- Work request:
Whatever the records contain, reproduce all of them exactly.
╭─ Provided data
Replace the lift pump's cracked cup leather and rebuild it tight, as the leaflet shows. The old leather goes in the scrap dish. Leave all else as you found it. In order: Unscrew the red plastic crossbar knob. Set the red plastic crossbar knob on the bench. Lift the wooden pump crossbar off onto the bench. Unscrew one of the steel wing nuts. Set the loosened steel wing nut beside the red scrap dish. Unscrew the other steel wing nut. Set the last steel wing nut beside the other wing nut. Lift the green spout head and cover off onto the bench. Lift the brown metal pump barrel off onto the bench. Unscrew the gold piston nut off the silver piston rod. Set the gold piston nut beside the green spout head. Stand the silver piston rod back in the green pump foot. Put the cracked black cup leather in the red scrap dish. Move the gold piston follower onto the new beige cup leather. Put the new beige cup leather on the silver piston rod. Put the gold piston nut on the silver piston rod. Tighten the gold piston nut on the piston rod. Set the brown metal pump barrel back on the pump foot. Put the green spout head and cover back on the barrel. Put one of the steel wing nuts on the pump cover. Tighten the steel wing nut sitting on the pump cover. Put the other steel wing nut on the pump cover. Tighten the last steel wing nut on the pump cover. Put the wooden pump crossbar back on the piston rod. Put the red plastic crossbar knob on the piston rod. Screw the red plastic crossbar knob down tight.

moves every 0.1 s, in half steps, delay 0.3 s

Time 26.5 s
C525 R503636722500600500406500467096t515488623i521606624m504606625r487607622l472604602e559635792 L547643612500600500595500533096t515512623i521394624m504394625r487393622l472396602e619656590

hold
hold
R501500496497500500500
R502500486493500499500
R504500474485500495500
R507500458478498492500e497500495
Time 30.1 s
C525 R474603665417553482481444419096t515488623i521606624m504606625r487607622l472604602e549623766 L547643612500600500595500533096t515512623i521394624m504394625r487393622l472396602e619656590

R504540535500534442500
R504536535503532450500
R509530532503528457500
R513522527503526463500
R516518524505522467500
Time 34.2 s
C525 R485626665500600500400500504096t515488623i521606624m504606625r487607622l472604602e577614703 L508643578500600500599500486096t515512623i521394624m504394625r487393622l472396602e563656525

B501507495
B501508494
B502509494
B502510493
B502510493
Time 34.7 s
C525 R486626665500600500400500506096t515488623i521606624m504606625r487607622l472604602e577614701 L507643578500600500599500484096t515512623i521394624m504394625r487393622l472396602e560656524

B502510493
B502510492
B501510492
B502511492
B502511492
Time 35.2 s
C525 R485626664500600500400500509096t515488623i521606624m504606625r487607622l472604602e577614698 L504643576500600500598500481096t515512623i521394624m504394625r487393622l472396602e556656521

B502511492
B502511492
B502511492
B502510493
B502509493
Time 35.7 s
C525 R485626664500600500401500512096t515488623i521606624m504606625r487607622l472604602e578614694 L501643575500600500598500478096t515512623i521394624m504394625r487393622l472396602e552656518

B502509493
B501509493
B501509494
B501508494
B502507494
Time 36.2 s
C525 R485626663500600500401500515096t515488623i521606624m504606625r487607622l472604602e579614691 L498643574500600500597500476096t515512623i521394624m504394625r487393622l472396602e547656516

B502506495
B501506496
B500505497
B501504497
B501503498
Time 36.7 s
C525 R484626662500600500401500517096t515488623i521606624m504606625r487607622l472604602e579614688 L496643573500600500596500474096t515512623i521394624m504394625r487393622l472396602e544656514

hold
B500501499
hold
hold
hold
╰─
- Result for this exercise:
Replace the lift pump's cracked cup leather and rebuild it tight, as the leaflet shows. The old leather goes in the scrap dish. Leave all else as you found it. In order: Unscrew the red plastic crossbar knob. Set the red plastic crossbar knob on the bench. Lift the wooden pump crossbar off onto the bench. Unscrew one of the steel wing nuts. Set the loosened steel wing nut beside the red scrap dish. Unscrew the other steel wing nut. Set the last steel wing nut beside the other wing nut. Lift the green spout head and cover off onto the bench. Lift the brown metal pump barrel off onto the bench. Unscrew the gold piston nut off the silver piston rod. Set the gold piston nut beside the green spout head. Stand the silver piston rod back in the green pump foot. Put the cracked black cup leather in the red scrap dish. Move the gold piston follower onto the new beige cup leather. Put the new beige cup leather on the silver piston rod. Put the gold piston nut on the silver piston rod. Tighten the gold piston nut on the piston rod. Set the brown metal pump barrel back on the pump foot. Put the green spout head and cover back on the barrel. Put one of the steel wing nuts on the pump cover. Tighten the steel wing nut sitting on the pump cover. Put the other steel wing nut on the pump cover. Tighten the last steel wing nut on the pump cover. Put the wooden pump crossbar back on the piston rod. Put the red plastic crossbar knob on the piston rod. Screw the red plastic crossbar knob down tight.

moves every 0.1 s, in half steps, delay 0.3 s

Time 26.5 s
C525 R503636722500600500406500467096t515488623i521606624m504606625r487607622l472604602e559635792 L547643612500600500595500533096t515512623i521394624m504394625r487393622l472396602e619656590

hold
hold
R501500496497500500500
R502500486493500499500
R504500474485500495500
R507500458478498492500e497500495
Time 30.1 s
C525 R474603665417553482481444419096t515488623i521606624m504606625r487607622l472604602e549623766 L547643612500600500595500533096t515512623i521394624m504394625r487393622l472396602e619656590

R504540535500534442500
R504536535503532450500
R509530532503528457500
R513522527503526463500
R516518524505522467500
Time 34.2 s
C525 R485626665500600500400500504096t515488623i521606624m504606625r487607622l472604602e577614703 L508643578500600500599500486096t515512623i521394624m504394625r487393622l472396602e563656525

B501507495
B501508494
B502509494
B502510493
B502510493
Time 34.7 s
C525 R486626665500600500400500506096t515488623i521606624m504606625r487607622l472604602e577614701 L507643578500600500599500484096t515512623i521394624m504394625r487393622l472396602e560656524

B502510493
B502510492
B501510492
B502511492
B502511492
Time 35.2 s
C525 R485626664500600500400500509096t515488623i521606624m504606625r487607622l472604602e577614698 L504643576500600500598500481096t515512623i521394624m504394625r487393622l472396602e556656521

B502511492
B502511492
B502511492
B502510493
B502509493
Time 35.7 s
C525 R485626664500600500401500512096t515488623i521606624m504606625r487607622l472604602e578614694 L501643575500600500598500478096t515512623i521394624m504394625r487393622l472396602e552656518

B502509493
B501509493
B501509494
B501508494
B502507494
Time 36.2 s
C525 R485626663500600500401500515096t515488623i521606624m504606625r487607622l472604602e579614691 L498643574500600500597500476096t515512623i521394624m504394625r487393622l472396602e547656516

B502506495
B501506496
B500505497
B501504497
B501503498
Time 36.7 s
C525 R484626662500600500401500517096t515488623i521606624m504606625r487607622l472604602e579614688 L496643573500600500596500474096t515512623i521394624m504394625r487393622l472396602e544656514

hold
B500501499
hold
hold
hold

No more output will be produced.